There’s no arguing that artificial intelligence still has a lot of unreliable aspects, but one would hope that at least its estimates would be accurate. However, last week, Google allegedly instructed contract workers who evaluated Gemini not to miss any clues, regardless of their experience, TechCrunch reported based on internal instructions it reviewed. Earlier this month, Google shared a preview of Gemini 2.0.
Google has reportedly instructed GlobalLogic, an outsourcing firm whose contractors evaluate artificial intelligence performance, to prevent reviewers from skipping over clues that are outside their expertise. Previously, contractors could skip any clue that went far beyond their competence, such as a doctor’s question about the law. The guidelines stated: “If you do not have the critical knowledge (e.g., coding, math) to evaluate this hint, please skip this task.”
Now, contractors have allegedly been instructed: “You should not skip prompts that require specialized knowledge in a particular area” and that they should “evaluate the parts of the prompt that you understand”, while adding a note that this is not an area in which they have expertise.

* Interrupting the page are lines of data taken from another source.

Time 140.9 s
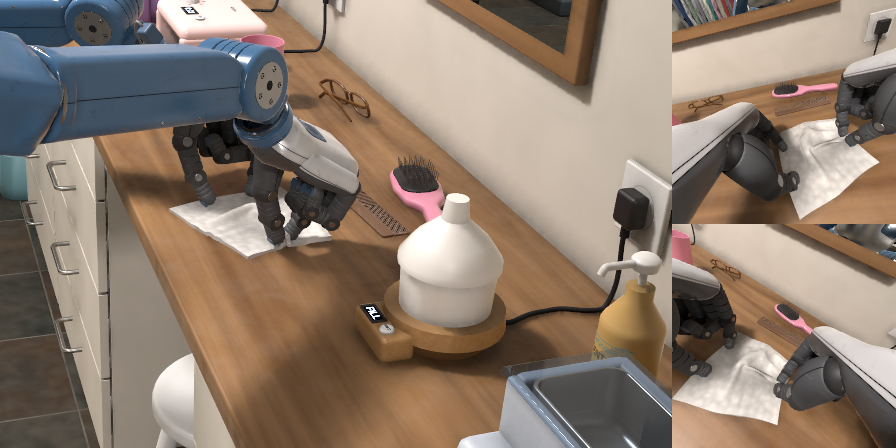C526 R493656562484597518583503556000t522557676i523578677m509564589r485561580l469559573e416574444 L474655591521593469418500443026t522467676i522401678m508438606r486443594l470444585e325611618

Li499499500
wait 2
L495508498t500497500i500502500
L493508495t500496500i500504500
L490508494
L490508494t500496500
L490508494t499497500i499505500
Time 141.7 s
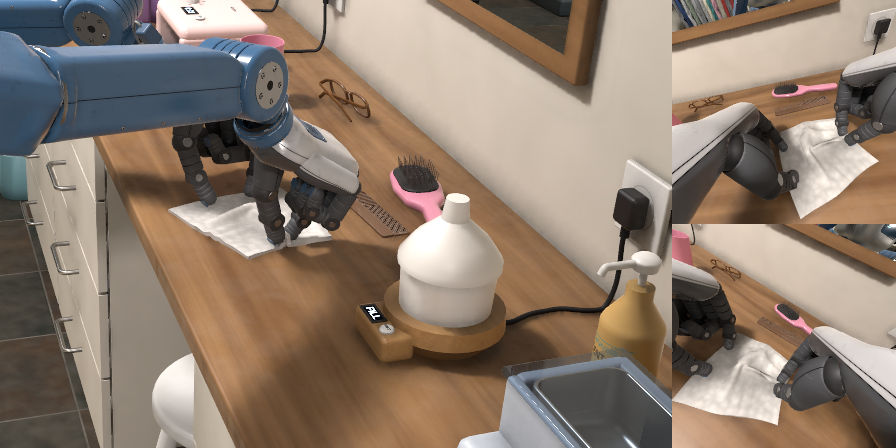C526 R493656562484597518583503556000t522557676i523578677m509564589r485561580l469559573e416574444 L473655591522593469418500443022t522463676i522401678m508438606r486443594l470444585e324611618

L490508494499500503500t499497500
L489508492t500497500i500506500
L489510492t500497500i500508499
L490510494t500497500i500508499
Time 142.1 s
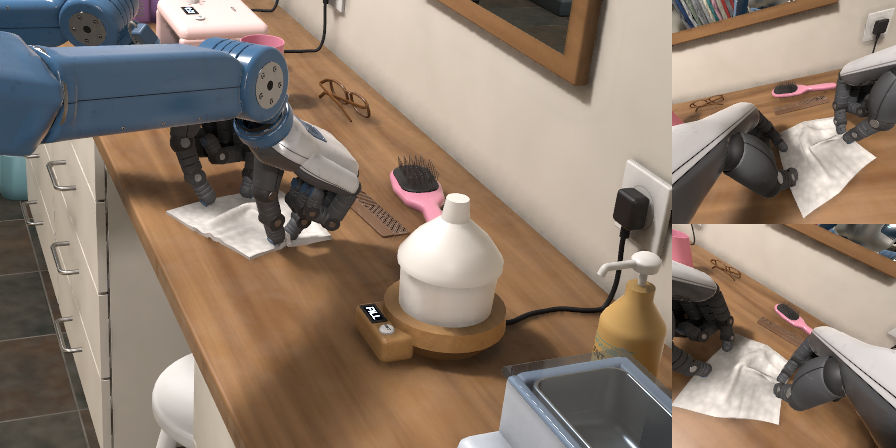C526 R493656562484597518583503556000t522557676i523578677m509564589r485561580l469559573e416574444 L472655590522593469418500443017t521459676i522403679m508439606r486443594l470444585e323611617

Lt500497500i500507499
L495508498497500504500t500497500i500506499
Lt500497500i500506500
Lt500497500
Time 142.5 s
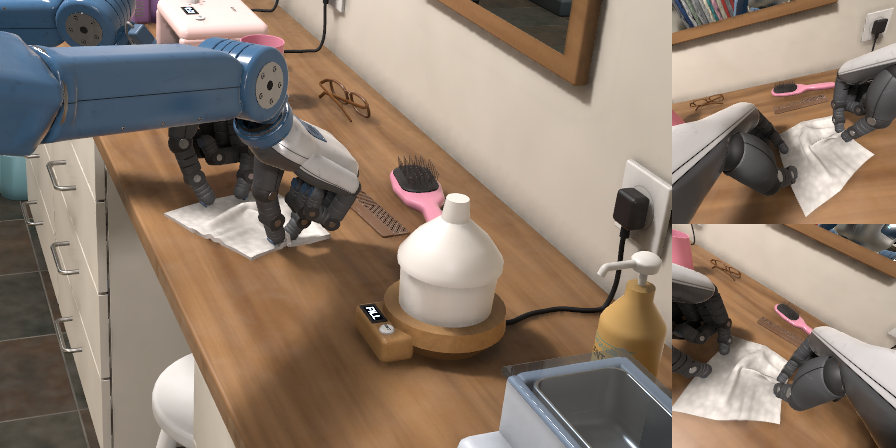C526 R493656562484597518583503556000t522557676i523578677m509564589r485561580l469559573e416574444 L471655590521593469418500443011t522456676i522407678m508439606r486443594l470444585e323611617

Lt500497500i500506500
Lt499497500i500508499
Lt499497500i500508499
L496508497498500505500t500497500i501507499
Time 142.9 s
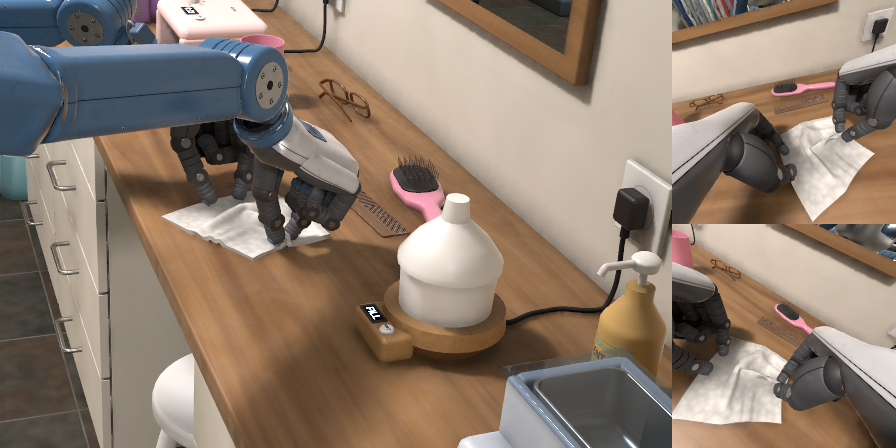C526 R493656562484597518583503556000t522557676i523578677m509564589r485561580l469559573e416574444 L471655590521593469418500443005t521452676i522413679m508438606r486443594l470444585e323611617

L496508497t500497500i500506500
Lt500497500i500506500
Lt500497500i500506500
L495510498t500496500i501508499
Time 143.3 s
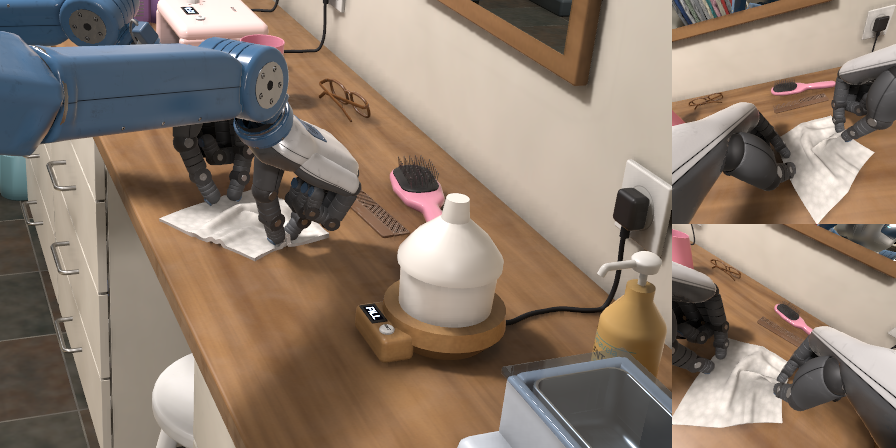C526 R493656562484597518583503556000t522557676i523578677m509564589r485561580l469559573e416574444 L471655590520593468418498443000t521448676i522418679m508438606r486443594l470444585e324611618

Apparently, the only cases where contracts can be skipped is if a large chunk of information is missing or if it has harmful content that requires special consent forms to evaluate.

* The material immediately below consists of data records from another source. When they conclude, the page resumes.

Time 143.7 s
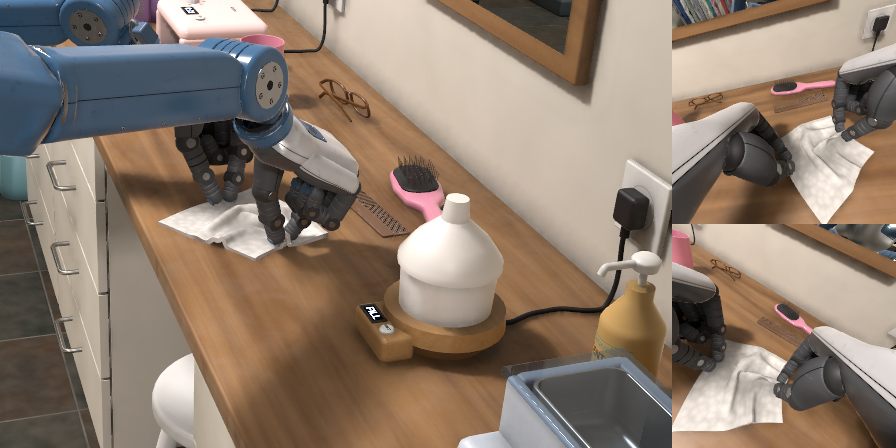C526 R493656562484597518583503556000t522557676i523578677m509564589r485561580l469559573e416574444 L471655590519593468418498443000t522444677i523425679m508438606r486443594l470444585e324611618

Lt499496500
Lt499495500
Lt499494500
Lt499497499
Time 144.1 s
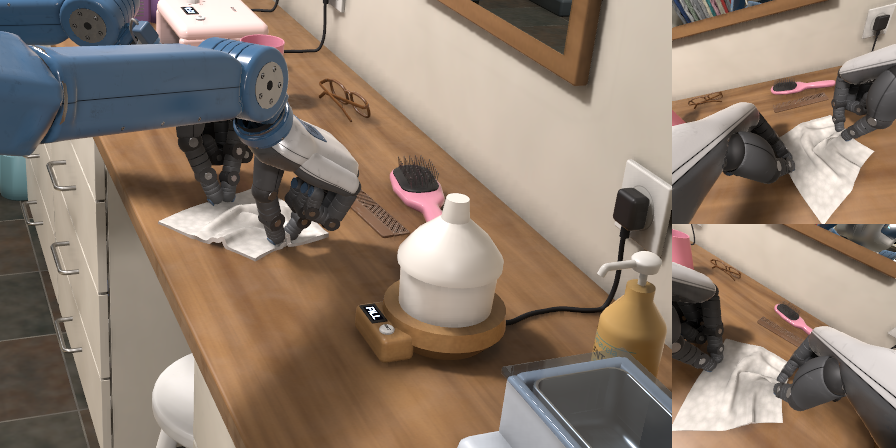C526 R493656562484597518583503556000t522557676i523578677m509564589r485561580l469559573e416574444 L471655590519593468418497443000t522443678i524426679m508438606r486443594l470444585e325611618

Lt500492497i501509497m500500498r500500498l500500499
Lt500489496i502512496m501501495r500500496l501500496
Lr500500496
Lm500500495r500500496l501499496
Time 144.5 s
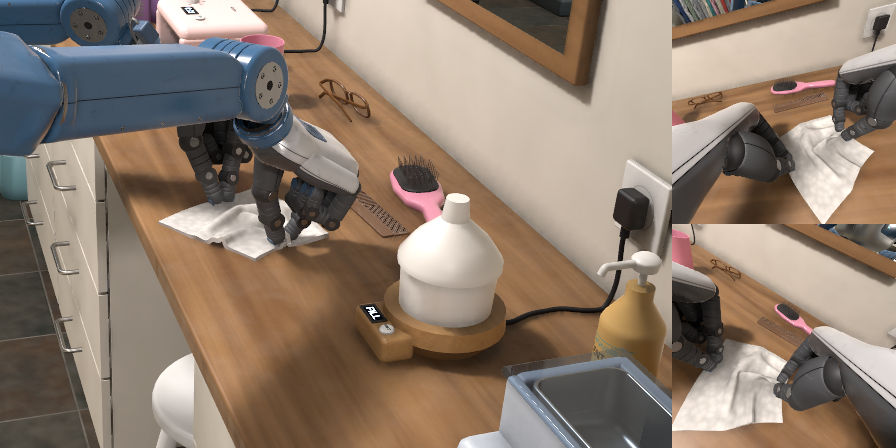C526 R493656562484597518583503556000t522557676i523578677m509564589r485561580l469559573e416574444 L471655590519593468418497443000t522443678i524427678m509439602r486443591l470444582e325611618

One contractor aptly reacted to the changes by saying, “I thought the point of skipping was to improve accuracy by passing it on to someone better?”
Shortly after this article was first published, Google provided the following statement: “Reviewers perform a wide range of tasks across many different Google products and platforms. They provide valuable insights not only into the content of answers, but also into style, format, and other factors. The scores they provide don’t directly affect our algorithms, but collectively they are useful data that helps us assess how well our systems are performing.”
The Google representative also noted that the new language will not necessarily lead to changes in Gemini’s accuracy, as they ask users to rate only the parts of the prompts that they understand. This can include providing feedback on things like formatting issues, even if the evaluator does not have specific expertise in this area. The company also noted that this week it released the FACTS Grounding test, which can be used to check LLM responses to ensure that “they are not only factually accurate with respect to the data provided, but also detailed enough to provide satisfactory answers to user queries.”